Statistics: Difference between revisions

Given the initial measured values ${\displaystyle x_{0}}$, final observed or measured values ${\displaystyle x_{m}}$ and final calculated values ${\displaystyle x_{c}}$, there are several goodness of fit statistics or skill scores which can be calculated. The definition for some of the more common ones are provided below.

Brier Skill Score

The Bier Skill Score (BSS) is given by

${\displaystyle BSS=1-{\frac {{\bigg \langle }{\big (}x_{m}-x_{c}{\big )}^{2}{\bigg \rangle }}{{\bigg \langle }{\big (}x_{m}-x_{0}{\big )}^{2}{\bigg \rangle }}}}$

(1)

where ${\displaystyle x_{m}}$ is the measured or observed values, ${\displaystyle x_{c}}$ is the calculated values and ${\displaystyle x_{0}}$ is the initial measured values. The BSS ranges between negative infinity and one. A BSS value of 1 indicates a perfect agreement between measured and calculated values. Scores equal to or less than 0 indicates that the mean observed value is as or more accurate than the calculated values.
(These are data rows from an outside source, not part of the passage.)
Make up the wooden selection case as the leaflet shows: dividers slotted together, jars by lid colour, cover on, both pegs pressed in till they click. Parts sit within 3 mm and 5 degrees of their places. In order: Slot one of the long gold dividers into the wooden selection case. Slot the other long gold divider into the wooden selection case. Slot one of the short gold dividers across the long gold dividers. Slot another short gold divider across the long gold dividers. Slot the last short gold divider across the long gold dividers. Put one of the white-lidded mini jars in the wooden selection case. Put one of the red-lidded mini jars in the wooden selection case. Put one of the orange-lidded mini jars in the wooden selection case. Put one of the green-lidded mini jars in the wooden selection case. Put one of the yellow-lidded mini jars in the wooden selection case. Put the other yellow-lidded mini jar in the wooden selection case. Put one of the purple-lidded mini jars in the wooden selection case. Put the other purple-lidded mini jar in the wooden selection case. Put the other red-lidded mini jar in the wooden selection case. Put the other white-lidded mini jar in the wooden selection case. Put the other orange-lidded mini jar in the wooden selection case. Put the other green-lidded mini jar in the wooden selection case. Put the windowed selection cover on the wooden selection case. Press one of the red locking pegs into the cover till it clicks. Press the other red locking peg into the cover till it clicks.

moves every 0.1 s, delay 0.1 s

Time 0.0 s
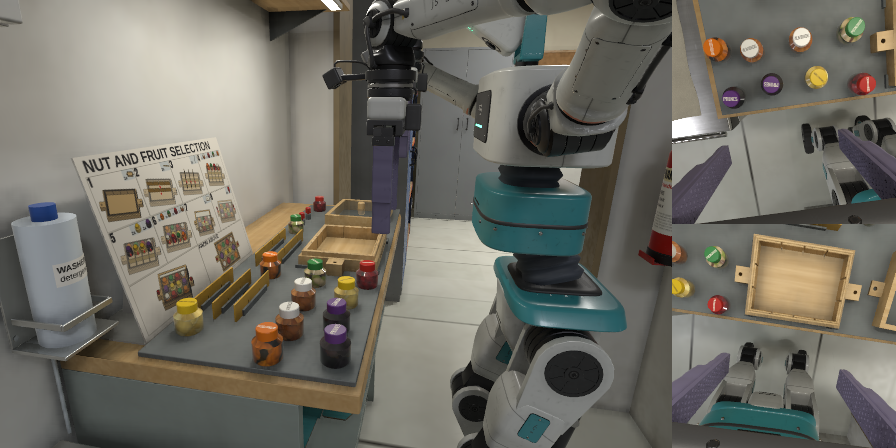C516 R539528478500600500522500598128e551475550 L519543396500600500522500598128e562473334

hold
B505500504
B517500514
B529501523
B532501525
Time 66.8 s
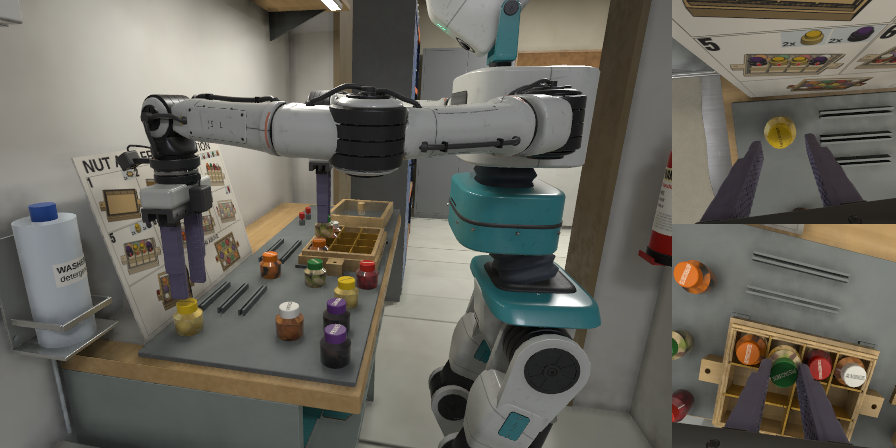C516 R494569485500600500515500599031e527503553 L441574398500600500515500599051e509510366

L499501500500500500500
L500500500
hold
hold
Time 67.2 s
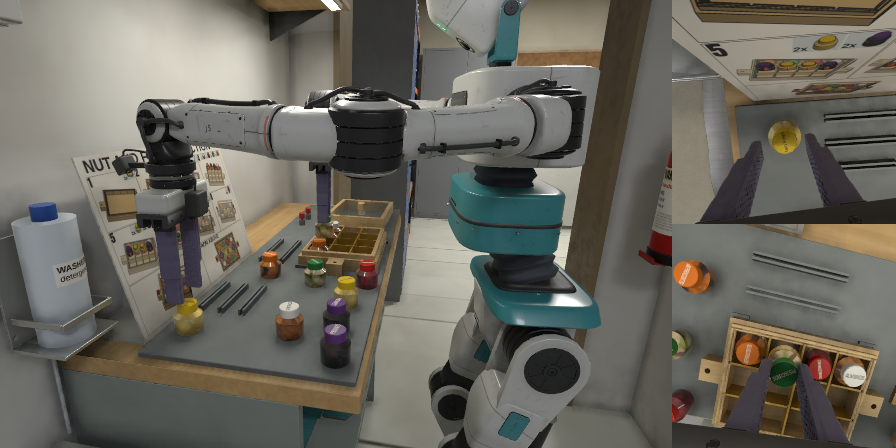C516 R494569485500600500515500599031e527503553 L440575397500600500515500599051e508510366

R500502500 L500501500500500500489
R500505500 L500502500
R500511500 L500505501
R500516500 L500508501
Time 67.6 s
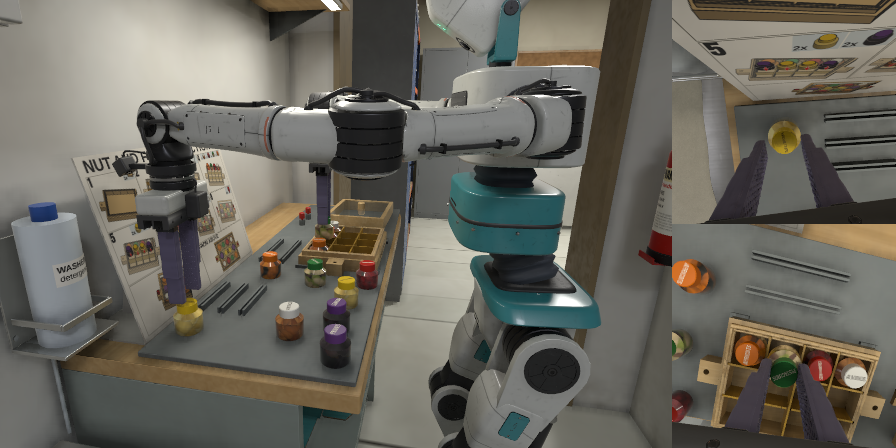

Nash-Sutcliffe Coefficient

${\displaystyle E=1-{\frac {{\bigg \langle }{\big (}x_{m}-x_{c}{\big )}^{2}{\bigg \rangle }}{{\bigg \langle }{\big (}x_{m}-{\bar {x}}{\big )}^{2}{\bigg \rangle }}}}$

(2)

where where ${\displaystyle x_{m}}$ is the measured or observed values, ${\displaystyle x_{c}}$ is the calculated values and ${\displaystyle {\bar {x}}=\langle x_{m}\rangle }$. The Nash-Sutcliffe efficiency coefficient ranges from negative infinity to one. An efficiency of 1 corresponds to a perfect match between measured and calculated values. An efficiencies equal 0 or less indicates that the mean observed value is as or more accurate than the calculated values.

Root-Mean-Squared Error

The Root-Mean-Squared Error (RMSE) also referred to as Root-Mean-Squared Deviation (RMSD) is defined as

${\displaystyle RMSE={\sqrt {{\bigg \langle }{\big (}x_{m}-x_{c}{\big )}^{2}{\bigg \rangle }}}}$

(3)

where where ${\displaystyle x_{m}}$ is the measured or observed values, ${\displaystyle x_{c}}$ is the calculated values.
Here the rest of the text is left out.